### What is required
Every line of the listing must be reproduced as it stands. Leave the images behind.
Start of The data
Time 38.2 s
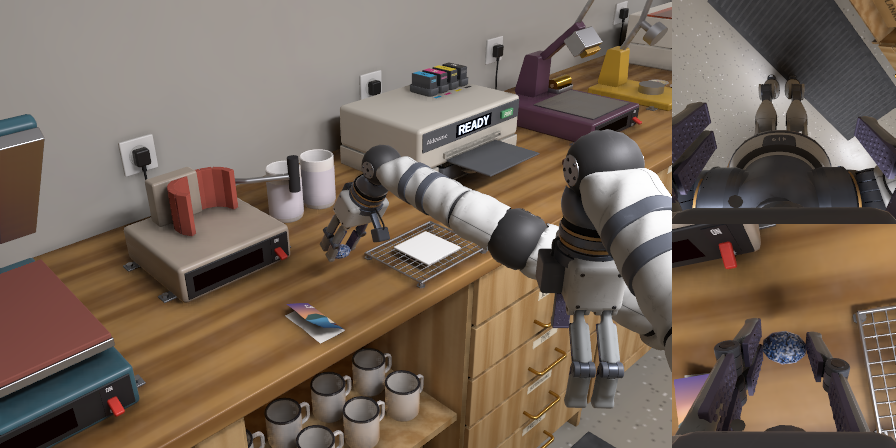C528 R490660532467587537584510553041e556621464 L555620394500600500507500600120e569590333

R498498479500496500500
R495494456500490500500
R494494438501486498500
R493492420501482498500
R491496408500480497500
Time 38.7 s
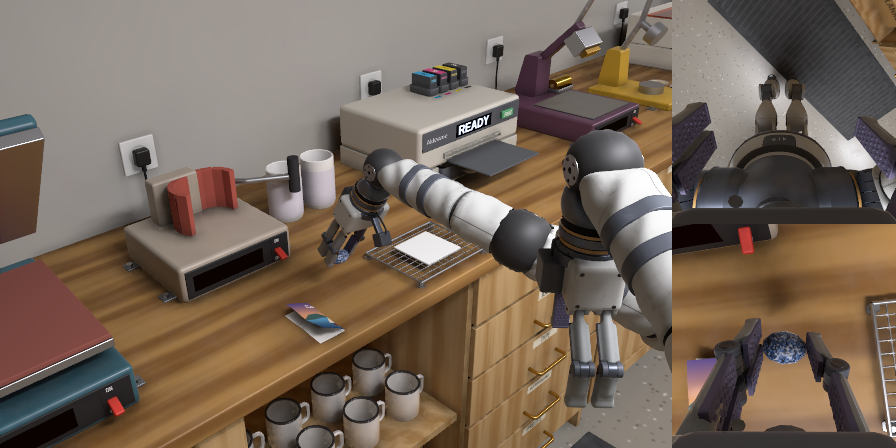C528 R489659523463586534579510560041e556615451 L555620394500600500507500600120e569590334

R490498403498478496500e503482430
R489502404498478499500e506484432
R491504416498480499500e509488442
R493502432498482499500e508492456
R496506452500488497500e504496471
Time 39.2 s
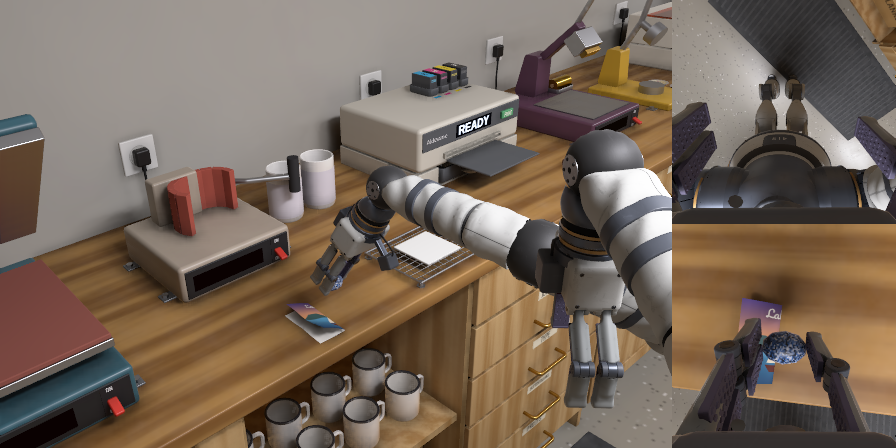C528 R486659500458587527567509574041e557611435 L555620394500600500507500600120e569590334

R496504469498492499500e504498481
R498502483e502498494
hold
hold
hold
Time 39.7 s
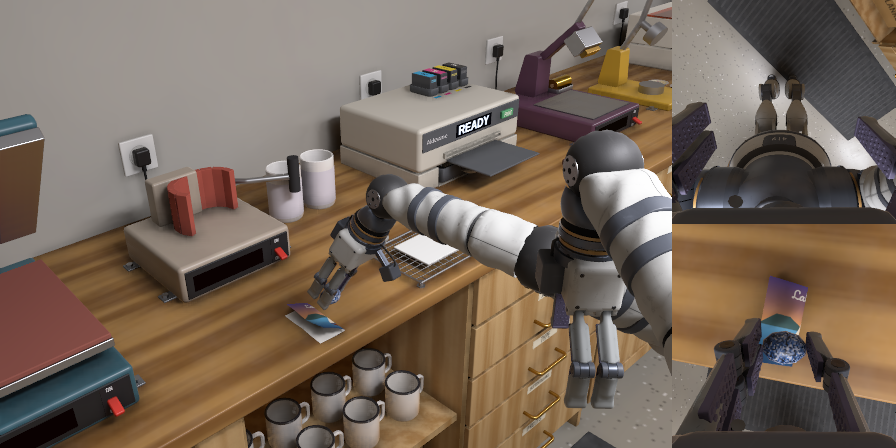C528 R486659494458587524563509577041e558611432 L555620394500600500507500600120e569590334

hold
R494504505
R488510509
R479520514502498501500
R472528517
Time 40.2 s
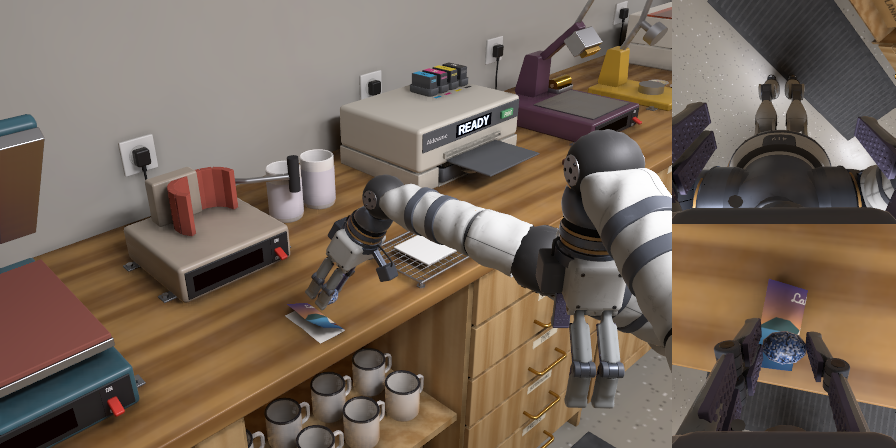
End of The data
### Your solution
Time 38.2 s
C528 R490660532467587537584510553041e556621464 L555620394500600500507500600120e569590333

R498498479500496500500
R495494456500490500500
R494494438501486498500
R493492420501482498500
R491496408500480497500
Time 38.7 s
C528 R489659523463586534579510560041e556615451 L555620394500600500507500600120e569590334

R490498403498478496500e503482430
R489502404498478499500e506484432
R491504416498480499500e509488442
R493502432498482499500e508492456
R496506452500488497500e504496471
Time 39.2 s
C528 R486659500458587527567509574041e557611435 L555620394500600500507500600120e569590334

R496504469498492499500e504498481
R498502483e502498494
hold
hold
hold
Time 39.7 s
C528 R486659494458587524563509577041e558611432 L555620394500600500507500600120e569590334

hold
R494504505
R488510509
R479520514502498501500
R472528517
Time 40.2 s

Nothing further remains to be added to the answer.